Slow Wine Fair: una rete globale, tante voci dal mondo
Cuore pulsante di Slow Wine Fair è la sua comunità internazionale: oltre 1.000 aziende vinicole espositrici, tra cui 135 produttori internazionali, unite da valori condivisi. Le loro storie sono diverse, ma la loro è una visione comune.
Eccone qui alcune.
California, Stati Uniti – Irene de Barracuia & Yunuen Ibarra
Dalla California arriva la voce di Líderes Campesinas, un movimento popolare che difende i diritti e l’emancipazione delle donne, molte delle quali migranti, che lavorano nel settore agricolo. Attraverso l’istruzione, la leadership e l’organizzazione della comunità, queste donne stanno ridefinendo il lavoro nei vigneti dall’interno, dimostrando che l’inclusione rafforza sia la professionalità sia la sostenibilità nei campi.

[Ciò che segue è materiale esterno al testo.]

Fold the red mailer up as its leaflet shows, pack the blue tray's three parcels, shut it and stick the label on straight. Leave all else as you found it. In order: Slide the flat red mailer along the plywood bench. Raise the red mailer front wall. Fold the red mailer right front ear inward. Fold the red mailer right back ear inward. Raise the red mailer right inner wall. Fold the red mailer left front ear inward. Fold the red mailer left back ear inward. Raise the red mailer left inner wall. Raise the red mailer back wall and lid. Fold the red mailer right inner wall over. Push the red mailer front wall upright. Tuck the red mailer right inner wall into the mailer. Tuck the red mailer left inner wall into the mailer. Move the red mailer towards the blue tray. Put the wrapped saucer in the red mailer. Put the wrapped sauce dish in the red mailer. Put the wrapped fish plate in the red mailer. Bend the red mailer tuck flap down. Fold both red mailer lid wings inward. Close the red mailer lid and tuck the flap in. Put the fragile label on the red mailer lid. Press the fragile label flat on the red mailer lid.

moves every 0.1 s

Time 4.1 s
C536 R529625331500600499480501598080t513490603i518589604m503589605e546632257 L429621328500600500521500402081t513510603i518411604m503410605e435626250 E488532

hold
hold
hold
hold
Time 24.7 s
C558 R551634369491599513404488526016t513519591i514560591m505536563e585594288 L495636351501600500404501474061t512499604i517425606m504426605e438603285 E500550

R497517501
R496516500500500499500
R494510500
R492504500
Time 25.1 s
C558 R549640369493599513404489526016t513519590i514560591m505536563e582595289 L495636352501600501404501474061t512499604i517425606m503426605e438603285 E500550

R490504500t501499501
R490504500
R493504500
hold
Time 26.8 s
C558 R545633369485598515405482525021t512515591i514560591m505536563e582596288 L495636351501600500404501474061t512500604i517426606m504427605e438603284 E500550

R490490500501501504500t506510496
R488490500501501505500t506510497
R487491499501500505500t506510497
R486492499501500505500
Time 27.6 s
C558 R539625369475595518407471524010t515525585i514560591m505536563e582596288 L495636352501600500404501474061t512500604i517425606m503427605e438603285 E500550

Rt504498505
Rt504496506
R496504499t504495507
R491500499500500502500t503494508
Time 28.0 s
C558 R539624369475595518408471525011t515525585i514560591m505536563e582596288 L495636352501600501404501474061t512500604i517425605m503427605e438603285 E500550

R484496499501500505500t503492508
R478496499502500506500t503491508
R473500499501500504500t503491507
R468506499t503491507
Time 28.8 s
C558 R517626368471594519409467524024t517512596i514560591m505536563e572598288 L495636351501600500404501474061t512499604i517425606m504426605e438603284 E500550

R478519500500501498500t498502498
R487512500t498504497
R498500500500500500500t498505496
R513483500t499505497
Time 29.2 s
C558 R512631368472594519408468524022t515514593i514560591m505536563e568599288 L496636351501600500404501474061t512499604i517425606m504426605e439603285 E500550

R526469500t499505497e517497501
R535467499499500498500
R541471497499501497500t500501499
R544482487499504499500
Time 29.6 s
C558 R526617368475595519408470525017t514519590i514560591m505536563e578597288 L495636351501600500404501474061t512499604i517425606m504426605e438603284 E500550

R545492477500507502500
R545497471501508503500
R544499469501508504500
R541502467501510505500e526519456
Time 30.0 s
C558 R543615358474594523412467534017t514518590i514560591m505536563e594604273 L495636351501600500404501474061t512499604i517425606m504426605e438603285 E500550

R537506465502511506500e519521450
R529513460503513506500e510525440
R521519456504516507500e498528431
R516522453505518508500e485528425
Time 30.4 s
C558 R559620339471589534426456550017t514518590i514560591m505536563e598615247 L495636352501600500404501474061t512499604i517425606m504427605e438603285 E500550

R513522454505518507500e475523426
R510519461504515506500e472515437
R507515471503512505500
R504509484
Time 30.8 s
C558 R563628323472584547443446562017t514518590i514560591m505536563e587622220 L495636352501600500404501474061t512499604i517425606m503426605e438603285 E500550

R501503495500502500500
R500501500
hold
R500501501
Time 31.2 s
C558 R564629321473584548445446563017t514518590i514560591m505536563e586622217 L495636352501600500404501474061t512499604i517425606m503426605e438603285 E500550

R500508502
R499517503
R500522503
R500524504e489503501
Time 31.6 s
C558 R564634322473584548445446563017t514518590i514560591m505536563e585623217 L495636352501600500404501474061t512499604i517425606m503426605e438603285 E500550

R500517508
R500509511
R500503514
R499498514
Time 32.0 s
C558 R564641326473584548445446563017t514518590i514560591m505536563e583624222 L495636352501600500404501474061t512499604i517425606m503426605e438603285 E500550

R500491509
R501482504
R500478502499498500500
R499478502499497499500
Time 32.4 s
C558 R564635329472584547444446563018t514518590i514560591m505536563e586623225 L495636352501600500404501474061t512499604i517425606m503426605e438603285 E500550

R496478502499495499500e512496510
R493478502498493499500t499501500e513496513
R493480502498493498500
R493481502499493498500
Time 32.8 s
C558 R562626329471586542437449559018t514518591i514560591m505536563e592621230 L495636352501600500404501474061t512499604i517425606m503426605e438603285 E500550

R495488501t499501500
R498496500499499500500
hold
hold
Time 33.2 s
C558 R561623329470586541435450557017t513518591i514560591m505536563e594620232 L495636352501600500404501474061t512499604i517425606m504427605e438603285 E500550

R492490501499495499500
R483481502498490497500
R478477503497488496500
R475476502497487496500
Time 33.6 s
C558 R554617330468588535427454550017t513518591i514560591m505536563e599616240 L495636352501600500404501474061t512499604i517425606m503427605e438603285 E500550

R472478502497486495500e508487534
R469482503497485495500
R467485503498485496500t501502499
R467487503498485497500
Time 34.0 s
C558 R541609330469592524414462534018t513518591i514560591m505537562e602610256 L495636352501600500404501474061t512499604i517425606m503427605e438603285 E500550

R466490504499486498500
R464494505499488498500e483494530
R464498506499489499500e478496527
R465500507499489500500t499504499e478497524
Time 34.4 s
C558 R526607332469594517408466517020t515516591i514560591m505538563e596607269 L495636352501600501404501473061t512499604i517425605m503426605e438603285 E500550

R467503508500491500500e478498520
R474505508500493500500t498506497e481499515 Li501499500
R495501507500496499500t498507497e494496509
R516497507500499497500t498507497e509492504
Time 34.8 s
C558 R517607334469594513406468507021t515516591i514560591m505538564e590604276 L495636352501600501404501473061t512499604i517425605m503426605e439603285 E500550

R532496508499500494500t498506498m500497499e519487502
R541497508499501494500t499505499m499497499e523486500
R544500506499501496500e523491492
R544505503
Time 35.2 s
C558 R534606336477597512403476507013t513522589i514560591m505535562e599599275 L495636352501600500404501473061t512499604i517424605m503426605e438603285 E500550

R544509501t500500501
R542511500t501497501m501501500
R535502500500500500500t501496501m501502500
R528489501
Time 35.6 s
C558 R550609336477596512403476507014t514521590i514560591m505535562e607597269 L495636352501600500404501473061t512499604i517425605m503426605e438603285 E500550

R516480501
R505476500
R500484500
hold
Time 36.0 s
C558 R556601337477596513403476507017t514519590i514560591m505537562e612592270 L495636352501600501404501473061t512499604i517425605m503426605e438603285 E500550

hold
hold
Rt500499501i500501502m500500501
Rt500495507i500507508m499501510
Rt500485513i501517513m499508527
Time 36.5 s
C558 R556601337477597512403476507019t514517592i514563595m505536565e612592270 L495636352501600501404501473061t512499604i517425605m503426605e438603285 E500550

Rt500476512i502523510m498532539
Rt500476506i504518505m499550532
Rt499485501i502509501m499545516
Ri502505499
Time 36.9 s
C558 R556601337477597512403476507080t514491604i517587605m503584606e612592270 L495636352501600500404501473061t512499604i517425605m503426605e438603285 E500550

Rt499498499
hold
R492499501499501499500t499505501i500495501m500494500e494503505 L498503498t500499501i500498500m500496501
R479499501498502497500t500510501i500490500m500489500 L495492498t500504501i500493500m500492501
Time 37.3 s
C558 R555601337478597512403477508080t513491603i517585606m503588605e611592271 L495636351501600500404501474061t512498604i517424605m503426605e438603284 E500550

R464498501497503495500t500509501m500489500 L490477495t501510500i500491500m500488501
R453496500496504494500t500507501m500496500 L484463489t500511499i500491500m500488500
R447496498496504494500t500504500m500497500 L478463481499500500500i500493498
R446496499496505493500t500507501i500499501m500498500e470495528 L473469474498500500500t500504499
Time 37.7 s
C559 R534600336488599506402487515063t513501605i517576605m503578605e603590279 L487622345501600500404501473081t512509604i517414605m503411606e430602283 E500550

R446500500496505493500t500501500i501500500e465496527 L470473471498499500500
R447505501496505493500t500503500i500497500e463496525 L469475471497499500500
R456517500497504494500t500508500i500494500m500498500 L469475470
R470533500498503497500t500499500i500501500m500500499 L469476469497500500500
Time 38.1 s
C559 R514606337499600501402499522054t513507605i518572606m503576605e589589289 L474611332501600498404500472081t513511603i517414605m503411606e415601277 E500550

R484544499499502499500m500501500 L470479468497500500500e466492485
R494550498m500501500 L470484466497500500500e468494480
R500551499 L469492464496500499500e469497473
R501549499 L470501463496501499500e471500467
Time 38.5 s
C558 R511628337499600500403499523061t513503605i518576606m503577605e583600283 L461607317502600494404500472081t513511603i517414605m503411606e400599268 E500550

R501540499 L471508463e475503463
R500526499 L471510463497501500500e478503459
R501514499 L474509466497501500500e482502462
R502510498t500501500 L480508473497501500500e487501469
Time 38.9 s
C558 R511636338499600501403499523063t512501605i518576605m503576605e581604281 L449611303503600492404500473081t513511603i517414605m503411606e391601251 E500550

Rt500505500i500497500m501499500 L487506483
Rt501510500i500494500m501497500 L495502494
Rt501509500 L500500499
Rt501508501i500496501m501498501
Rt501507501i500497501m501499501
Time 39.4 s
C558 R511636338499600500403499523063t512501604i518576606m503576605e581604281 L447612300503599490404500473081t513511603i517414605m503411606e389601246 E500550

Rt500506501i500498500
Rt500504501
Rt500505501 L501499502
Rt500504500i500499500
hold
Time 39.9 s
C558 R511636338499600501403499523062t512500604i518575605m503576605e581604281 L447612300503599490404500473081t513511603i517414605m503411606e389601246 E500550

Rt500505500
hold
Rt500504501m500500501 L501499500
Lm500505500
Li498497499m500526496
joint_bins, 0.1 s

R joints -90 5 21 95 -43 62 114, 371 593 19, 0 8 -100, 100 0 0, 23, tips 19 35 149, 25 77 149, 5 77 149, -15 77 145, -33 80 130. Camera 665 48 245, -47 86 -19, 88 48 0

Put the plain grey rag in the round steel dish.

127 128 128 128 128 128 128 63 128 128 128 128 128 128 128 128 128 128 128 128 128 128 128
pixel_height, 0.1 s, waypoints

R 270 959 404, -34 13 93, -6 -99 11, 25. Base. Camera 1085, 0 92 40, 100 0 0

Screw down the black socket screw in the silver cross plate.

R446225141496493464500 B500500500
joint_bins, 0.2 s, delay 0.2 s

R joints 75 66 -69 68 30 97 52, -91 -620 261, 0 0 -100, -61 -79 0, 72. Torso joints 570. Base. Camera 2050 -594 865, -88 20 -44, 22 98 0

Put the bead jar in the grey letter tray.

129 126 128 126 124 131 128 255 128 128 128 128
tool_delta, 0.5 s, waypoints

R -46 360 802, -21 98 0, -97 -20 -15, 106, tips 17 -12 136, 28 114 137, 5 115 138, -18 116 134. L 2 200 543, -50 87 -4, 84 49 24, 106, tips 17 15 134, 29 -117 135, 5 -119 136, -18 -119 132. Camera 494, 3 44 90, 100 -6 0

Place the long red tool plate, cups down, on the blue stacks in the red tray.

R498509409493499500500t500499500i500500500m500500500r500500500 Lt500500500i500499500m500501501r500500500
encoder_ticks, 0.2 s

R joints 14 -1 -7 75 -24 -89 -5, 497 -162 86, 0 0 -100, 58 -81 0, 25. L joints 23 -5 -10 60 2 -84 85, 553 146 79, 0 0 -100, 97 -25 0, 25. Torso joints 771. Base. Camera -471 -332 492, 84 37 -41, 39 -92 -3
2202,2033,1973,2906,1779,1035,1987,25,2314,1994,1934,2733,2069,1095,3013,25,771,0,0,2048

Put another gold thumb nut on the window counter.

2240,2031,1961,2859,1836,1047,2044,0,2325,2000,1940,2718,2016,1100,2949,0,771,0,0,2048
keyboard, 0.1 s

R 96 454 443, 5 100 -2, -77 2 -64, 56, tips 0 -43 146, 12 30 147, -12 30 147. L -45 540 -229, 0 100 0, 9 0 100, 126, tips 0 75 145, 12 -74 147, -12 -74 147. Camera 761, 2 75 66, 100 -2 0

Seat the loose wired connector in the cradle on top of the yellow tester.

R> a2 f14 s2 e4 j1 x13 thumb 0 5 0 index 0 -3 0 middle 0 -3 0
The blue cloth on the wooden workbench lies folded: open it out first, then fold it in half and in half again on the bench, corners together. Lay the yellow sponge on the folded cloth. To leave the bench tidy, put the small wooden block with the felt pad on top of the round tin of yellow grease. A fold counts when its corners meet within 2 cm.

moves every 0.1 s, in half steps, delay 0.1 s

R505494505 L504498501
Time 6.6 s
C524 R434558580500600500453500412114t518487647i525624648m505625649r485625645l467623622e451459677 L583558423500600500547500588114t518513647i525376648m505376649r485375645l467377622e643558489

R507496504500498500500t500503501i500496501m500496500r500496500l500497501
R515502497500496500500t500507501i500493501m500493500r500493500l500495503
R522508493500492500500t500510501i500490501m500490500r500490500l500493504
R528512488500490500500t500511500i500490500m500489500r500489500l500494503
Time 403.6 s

Sydney, Australia – Amelia Birch
A Sydney, la sommelier Amelia Birch ha fondato Famelia, un wine bar e negozio di vini dedicato esclusivamente ai vini prodotti da donne. In un settore in cui le donne rappresentano ancora una minoranza tra i produttori, Famelia è sia un’attività commerciale sia una dichiarazione: la visibilità è importante. Creando uno spazio per le donne produttrici di vino e promuovendo il dibattito sull’equità e la rappresentanza, Birch dimostra come l’ospitalità possa diventare una piattaforma per il cambiamento culturale.
I numeri delle cantine internazionali
- Albania: 2
- Argentina: 5
- Australia: 1
- Austria: 12
- Azerbaijan: 3
- Bulgaria: 5
- Cile: 1
- Croazia: 1
- Francia: 33
- Georgia: 8
- Germania: 7
- Grecia: 11
- Marocco: 1
- Messico: 2
- Polonia: 1
- Portogallo: 5
- Regno Unito: 1
- Repubblica di San Marino: 1
- Romania: 3
- Slovacchia: 1
- Slovenia: 10
- Spagna: 12
- Ucraina: 1
- Ungheria: 1
- USA: 1
E inoltre: 2 produttori di sidri, dal Belgio e dal Regno Unito e tre produttori di sakè dal Giappone.
Bessarabia, Ucraina – Kostiantyn Tintulov
Nel sud dell’Ucraina, nella storica regione vinicola della Bessarabia, Kostiantyn Tintulov produce vini naturali dai vigneti della sua tenuta utilizzando un minimo di prodotti chimici e l’energia solare. Anche in un contesto geopolitico difficile, la sua azienda vinicola guarda al futuro, condividendo pratiche rinnovabili e strategie di resilienza attraverso la Slow Wine Coalition e affermando il ruolo del vino come ponte tra le comunità.
Campo Arcís, Spagna – Juan & Susana Piqueras García
Dopo aver lasciato la vita di città, Juan e Susana Piqueras García sono tornati nel loro villaggio di Campo Arcís per fondare la Bodega Pigar. Il loro progetto si concentra sul recupero di appezzamenti di vigneti abbandonati dai contadini anziani. Il rilancio di queste terre è diventato un atto collettivo, che ha riportato dignità all’agricoltura, rafforzato i legami comunitari e dato nuova vita a paesaggi dimenticati.
Jujuy, Argentina – Claudio Zucchino
A quasi 2.000 metri sul livello del mare, in uno dei vigneti più alti del mondo, Claudio Zucchino produce vini che parlano di altitudine, resistenza ed equilibrio. Membro della comunità Slow Food per il turismo enologico sostenibile nella Quebrada de Humahuaca, il suo progetto dimostra come la viticoltura possa proteggere ecosistemi fragili creando al contempo opportunità in territori montani remoti.